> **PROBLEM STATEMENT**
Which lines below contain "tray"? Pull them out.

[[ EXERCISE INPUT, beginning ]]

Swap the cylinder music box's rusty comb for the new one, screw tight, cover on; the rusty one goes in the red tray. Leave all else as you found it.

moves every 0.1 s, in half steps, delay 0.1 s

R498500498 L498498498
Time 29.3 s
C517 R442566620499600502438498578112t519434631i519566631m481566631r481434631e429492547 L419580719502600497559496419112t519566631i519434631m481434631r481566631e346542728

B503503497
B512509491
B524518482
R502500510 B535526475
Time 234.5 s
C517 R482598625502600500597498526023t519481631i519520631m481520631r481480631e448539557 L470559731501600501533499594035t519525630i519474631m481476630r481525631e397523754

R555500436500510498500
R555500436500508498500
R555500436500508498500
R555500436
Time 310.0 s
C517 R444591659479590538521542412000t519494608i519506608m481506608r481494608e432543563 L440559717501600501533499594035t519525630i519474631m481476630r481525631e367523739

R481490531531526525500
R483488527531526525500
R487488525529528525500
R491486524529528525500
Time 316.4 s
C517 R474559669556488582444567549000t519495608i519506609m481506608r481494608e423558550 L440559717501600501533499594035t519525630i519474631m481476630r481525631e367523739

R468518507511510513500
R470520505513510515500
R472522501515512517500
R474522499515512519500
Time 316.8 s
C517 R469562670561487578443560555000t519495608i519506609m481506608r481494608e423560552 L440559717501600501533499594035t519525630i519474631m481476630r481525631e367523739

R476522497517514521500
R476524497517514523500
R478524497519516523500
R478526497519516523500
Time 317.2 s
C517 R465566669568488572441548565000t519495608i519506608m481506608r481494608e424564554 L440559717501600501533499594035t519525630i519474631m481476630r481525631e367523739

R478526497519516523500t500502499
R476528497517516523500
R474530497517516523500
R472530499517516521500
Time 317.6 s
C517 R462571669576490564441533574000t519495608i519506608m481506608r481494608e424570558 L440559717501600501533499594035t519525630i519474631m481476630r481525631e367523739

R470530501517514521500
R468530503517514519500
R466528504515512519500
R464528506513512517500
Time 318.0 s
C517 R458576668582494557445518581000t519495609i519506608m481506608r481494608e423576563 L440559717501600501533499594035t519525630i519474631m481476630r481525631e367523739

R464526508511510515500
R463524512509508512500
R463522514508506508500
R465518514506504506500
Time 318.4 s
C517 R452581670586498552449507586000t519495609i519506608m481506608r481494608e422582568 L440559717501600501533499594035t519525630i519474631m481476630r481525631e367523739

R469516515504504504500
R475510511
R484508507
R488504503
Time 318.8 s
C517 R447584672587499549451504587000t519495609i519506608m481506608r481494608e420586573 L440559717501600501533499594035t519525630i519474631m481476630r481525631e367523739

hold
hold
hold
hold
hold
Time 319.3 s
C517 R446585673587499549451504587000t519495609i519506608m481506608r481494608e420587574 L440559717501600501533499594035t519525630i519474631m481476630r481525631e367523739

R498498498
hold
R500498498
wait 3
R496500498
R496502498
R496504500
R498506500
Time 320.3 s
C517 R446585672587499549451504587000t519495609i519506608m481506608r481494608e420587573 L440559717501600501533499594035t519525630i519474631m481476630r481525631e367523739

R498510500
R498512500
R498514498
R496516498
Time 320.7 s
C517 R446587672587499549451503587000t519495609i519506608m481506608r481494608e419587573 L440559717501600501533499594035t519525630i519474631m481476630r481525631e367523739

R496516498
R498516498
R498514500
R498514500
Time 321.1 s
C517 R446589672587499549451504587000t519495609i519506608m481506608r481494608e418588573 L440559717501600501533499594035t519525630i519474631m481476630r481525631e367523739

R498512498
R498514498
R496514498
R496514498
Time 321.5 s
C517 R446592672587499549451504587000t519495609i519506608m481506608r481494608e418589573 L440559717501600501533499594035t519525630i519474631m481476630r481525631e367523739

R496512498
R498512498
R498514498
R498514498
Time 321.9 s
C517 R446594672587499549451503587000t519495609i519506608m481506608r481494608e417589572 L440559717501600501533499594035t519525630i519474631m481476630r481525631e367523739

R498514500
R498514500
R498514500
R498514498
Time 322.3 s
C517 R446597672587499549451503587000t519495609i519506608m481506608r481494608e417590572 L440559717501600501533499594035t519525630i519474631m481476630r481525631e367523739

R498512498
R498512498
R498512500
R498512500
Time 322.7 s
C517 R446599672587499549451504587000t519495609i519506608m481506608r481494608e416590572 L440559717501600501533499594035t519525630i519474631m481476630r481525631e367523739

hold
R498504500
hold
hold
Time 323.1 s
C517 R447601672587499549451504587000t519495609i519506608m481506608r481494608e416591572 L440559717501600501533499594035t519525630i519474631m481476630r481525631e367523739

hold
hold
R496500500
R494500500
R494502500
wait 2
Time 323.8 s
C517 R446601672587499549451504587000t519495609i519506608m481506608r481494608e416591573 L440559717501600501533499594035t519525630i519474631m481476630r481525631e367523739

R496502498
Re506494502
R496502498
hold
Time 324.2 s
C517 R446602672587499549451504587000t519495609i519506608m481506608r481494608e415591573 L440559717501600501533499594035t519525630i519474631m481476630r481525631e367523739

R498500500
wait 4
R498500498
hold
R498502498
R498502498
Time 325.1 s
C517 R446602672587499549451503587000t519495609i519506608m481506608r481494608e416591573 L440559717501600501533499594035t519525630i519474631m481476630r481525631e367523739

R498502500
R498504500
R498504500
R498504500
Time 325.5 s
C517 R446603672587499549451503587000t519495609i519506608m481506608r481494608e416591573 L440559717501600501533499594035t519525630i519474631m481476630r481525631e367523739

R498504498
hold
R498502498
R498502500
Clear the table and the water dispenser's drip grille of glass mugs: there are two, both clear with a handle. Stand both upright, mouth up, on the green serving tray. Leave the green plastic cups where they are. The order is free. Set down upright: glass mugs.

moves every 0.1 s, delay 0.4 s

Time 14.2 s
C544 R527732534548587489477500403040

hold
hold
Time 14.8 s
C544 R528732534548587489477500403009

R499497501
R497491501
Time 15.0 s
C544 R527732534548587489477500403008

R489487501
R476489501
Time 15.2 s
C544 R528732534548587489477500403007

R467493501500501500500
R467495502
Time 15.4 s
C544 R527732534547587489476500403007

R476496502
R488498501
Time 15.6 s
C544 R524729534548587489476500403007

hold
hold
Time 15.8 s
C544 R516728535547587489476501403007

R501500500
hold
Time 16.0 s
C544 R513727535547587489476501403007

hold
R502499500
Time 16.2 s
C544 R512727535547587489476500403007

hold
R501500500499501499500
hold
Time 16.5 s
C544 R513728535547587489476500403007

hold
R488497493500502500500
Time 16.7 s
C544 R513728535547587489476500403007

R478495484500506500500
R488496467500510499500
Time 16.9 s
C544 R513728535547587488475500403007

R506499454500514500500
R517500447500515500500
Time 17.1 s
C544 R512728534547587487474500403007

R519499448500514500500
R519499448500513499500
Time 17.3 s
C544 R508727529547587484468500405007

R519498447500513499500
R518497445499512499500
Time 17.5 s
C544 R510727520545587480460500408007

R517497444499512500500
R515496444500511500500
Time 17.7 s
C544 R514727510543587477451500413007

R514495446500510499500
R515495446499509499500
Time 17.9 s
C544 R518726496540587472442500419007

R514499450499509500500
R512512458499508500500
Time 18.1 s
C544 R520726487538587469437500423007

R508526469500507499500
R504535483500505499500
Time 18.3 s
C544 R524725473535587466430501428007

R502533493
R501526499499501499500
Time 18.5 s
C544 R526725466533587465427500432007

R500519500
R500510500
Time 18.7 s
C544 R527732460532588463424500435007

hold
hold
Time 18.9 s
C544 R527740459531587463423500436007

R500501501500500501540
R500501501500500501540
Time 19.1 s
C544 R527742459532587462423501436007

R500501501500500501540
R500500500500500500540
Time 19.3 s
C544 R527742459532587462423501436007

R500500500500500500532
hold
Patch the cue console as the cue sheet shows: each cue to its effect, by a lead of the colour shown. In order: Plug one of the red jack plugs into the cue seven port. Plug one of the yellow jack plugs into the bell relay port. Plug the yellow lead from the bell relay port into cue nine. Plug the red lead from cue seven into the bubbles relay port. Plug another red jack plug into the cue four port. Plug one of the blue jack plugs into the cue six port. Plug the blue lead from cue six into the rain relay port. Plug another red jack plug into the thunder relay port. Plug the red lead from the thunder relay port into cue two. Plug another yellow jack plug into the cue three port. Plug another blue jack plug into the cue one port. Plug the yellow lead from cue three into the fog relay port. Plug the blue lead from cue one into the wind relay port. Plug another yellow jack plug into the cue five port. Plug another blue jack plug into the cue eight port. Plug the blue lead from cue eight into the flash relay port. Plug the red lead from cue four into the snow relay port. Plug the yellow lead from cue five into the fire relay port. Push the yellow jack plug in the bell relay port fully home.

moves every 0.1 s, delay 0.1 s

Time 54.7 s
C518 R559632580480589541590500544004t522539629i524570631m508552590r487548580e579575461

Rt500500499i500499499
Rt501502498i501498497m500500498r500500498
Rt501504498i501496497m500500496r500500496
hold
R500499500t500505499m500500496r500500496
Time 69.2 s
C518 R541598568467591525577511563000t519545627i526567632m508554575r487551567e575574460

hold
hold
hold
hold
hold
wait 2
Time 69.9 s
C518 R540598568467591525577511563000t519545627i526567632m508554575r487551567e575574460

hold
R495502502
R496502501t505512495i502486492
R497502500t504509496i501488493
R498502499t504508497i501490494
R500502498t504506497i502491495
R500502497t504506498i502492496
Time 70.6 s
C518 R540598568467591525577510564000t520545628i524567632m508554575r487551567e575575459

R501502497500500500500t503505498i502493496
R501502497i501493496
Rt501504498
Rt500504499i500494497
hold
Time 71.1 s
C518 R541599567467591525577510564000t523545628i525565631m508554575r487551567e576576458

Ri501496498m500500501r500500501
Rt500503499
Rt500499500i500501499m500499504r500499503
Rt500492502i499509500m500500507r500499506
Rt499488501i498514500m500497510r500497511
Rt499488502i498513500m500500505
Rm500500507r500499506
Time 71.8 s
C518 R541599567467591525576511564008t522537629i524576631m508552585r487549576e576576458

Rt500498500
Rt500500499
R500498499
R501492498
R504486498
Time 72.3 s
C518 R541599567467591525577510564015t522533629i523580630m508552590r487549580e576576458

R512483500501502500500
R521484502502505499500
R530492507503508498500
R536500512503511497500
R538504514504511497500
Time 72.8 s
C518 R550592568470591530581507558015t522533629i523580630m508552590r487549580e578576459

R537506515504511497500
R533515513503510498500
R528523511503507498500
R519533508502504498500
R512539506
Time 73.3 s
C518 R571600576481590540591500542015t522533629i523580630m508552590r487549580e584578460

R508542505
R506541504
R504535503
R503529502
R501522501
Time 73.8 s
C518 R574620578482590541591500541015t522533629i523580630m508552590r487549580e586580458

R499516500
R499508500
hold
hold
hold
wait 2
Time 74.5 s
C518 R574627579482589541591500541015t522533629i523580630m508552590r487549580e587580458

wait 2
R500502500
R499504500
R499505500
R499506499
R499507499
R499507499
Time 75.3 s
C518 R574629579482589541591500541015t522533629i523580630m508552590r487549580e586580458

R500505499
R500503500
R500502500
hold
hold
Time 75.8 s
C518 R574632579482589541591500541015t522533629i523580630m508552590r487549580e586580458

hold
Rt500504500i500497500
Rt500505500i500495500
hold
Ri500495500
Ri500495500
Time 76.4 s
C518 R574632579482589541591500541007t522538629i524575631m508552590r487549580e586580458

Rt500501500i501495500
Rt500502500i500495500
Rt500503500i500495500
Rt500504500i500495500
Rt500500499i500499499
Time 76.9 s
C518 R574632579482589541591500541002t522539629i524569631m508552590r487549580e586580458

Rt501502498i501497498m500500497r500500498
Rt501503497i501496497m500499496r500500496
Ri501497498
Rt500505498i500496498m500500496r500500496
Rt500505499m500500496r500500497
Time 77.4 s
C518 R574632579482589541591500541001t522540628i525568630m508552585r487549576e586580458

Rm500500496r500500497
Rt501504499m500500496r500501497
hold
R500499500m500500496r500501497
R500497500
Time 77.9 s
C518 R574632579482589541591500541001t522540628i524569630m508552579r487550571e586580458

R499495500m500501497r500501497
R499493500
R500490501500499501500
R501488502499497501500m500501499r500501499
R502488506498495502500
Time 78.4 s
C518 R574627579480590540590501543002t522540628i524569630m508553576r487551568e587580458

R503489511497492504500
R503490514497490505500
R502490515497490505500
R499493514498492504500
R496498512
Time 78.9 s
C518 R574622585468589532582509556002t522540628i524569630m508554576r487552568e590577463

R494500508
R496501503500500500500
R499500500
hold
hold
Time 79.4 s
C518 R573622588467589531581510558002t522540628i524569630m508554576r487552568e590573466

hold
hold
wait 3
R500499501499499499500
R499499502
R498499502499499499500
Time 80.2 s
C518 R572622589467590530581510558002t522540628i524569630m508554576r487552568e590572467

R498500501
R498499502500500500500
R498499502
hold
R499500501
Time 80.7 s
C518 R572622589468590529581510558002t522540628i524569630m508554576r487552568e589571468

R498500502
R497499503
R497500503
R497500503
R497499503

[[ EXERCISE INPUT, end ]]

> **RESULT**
Swap the cylinder music box's rusty comb for the new one, screw tight, cover on; the rusty one goes in the red tray. Leave all else as you found it.
Clear the table and the water dispenser's drip grille of glass mugs: there are two, both clear with a handle. Stand both upright, mouth up, on the green serving tray. Leave the green plastic cups where they are. The order is free. Set down upright: glass mugs.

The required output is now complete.